Пробежка от автомобиля до входа в здание кажется бесконечной. К тому моменту, когда я оказываюсь внутри, мои колени начинают болеть, а кончики пальцев и нос покалывать. Я вхожу в холодный офис, мечтая о теплых песчаных пляжах, кокосах и толпе, в которой можно затеряться. Но сколько бы я об этом ни думала, в глубине души мне ясно, что эти тюремные стены — моя реальность.
Я захожу через главный вход для персонала, снимаю обувь и протягиваю ее вместе с пакетом, в котором лежит ланч, стоящему у металлодетектора офицеру. Он кивает мне и, пожелав доброго утра, замолкает. Обувшись, я направляюсь в диспетчерскую, чтобы забрать ключи от медицинского кабинета, но сотрудник медлит, прежде чем отдать их мне. Я понимаю, что в таких ситуациях лучше всего просто подождать, пока другая сторона сделает первый шаг. Поэтому внимательно смотрю на мужчину средних лет с небольшим животом. Он начинает разговор первым:
— Сегодня утром к вам поступил пациент.
— Правда? — спрашиваю я без особого энтузиазма, хотя меня распирает любопытство.
Не успела я прийти, как кому-то уже нужна моя помощь. Интересно, кому же это?
Офицер молчит, и я осознаю, что вместо того, чтобы задавать вопросы, мне следовало просто вернуться в свой кабинет. В любом случае, через несколько минут я все равно узнаю, кто этот пациент. Я бросаю взгляд на дверь, показывая, что хочу пройти, и он отступает в сторону, не ответив на мой вопрос.

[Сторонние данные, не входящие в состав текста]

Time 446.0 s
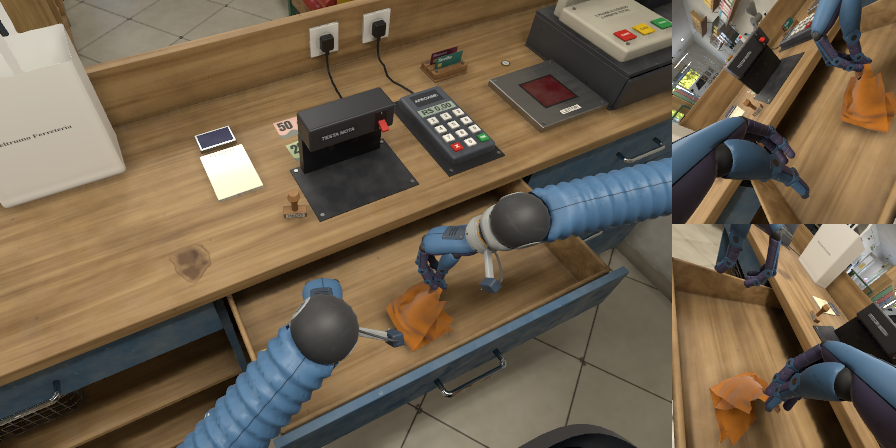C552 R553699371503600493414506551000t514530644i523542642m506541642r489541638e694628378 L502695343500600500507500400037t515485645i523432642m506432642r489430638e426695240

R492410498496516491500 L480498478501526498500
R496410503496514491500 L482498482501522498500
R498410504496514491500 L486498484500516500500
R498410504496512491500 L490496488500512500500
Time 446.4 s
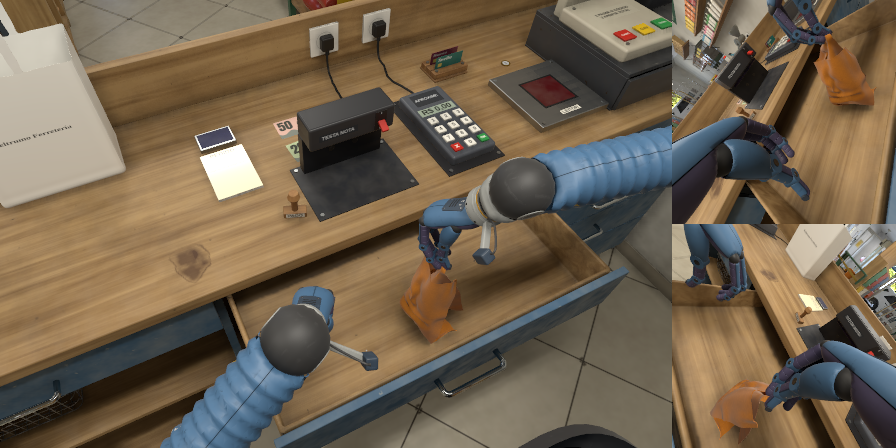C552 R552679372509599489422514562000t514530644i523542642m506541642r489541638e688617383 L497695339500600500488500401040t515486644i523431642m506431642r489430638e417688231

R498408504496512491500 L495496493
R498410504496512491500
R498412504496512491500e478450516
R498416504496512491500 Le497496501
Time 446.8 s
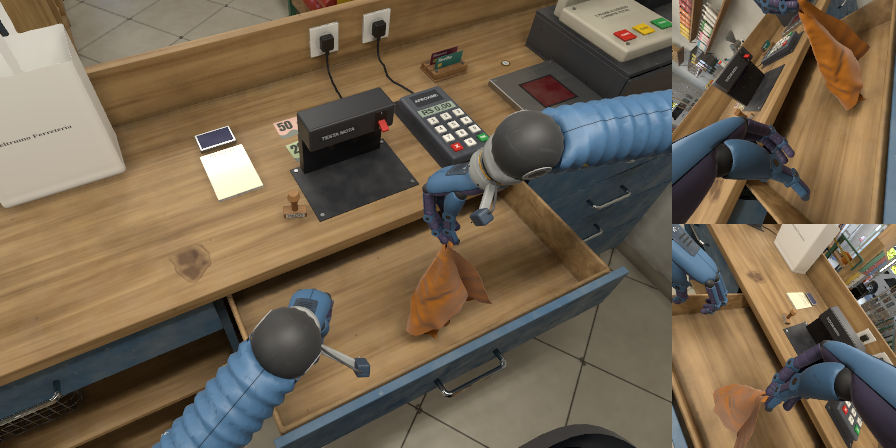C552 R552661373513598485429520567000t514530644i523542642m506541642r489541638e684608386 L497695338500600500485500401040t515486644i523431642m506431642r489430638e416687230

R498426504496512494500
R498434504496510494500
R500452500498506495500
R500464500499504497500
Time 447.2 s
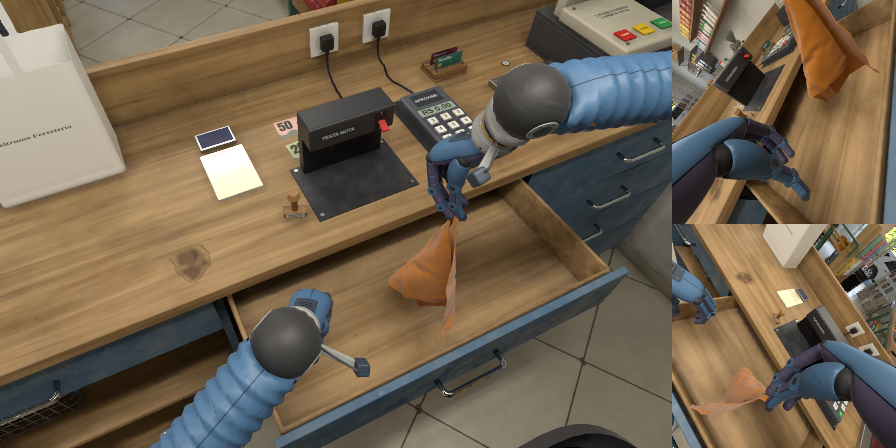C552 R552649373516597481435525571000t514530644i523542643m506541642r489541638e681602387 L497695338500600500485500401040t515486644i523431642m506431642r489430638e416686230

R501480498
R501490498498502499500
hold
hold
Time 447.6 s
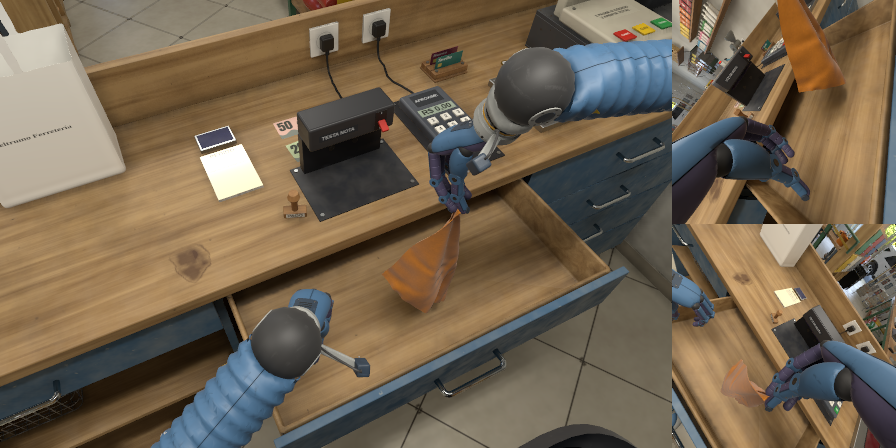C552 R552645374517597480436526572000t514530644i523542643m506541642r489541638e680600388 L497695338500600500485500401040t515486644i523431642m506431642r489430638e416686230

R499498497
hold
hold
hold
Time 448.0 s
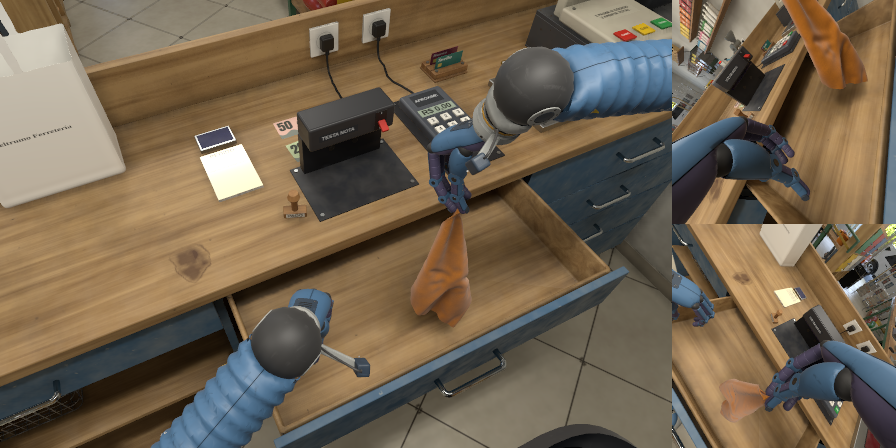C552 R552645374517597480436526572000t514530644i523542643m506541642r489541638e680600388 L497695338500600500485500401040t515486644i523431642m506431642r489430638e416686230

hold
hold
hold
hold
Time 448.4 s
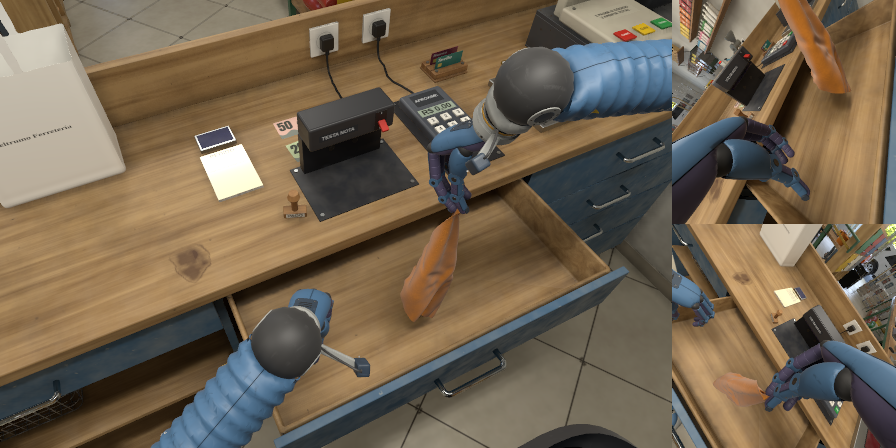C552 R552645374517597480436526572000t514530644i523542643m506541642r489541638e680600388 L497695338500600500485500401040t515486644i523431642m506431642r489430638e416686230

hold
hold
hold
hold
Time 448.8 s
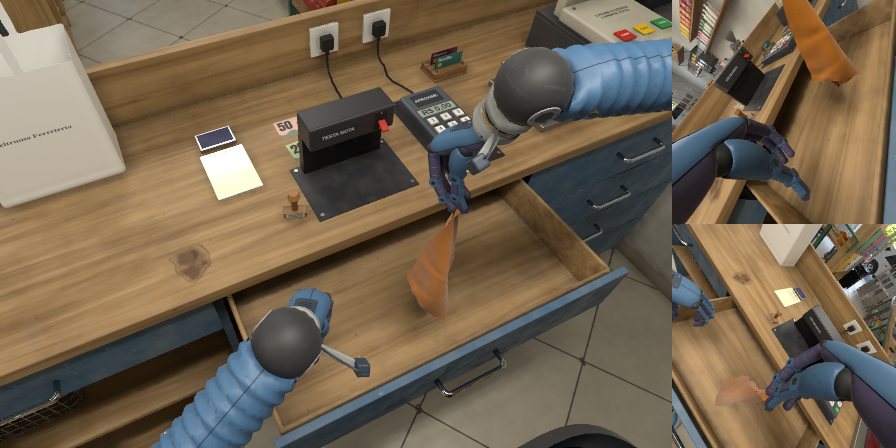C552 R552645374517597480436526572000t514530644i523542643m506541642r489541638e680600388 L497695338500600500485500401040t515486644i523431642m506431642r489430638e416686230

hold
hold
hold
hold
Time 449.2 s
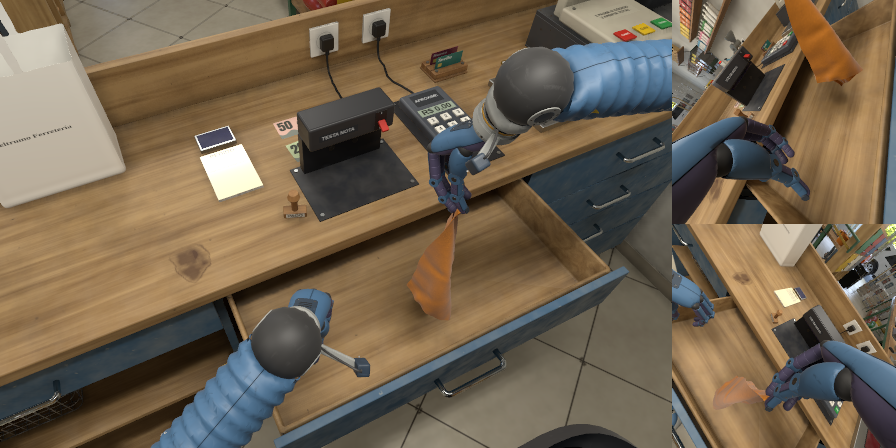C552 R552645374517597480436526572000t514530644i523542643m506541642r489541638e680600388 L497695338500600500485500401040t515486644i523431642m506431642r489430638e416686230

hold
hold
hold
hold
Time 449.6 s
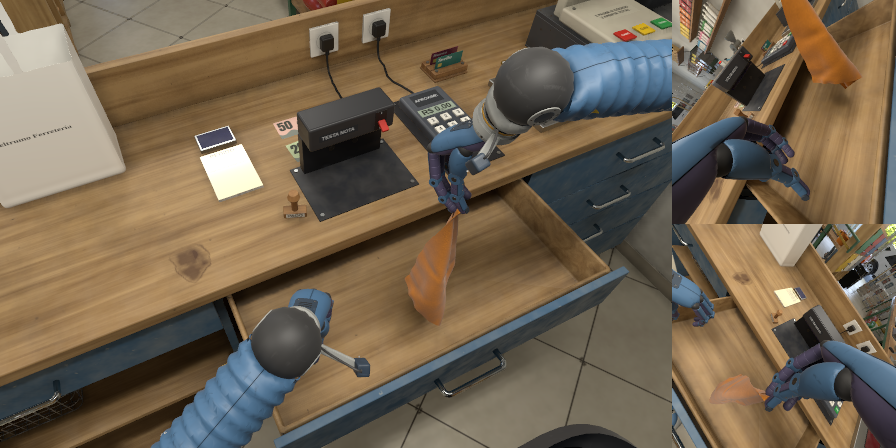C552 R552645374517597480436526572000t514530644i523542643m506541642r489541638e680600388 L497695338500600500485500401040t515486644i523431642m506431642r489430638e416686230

Сегодня в здании царит безмолвие, как в склепе. Это безмолвие настолько необычно, что я то и дело озираюсь по сторонам, ожидая, что вот-вот некто появится из-за угла. Путь до моего кабинета кажется бесконечным, и я так нервничаю, что не осмеливаюсь поднять глаза. Глядя в пол, я открываю дверь. Я ставлю свой ланч в холодильник в небольшом помещении для дежурных медсестер и замираю, когда оборачиваюсь, чтобы забрать карты ночных пациентов. В этот миг я отчетливо понимаю, что нахожусь в кабинете не одна.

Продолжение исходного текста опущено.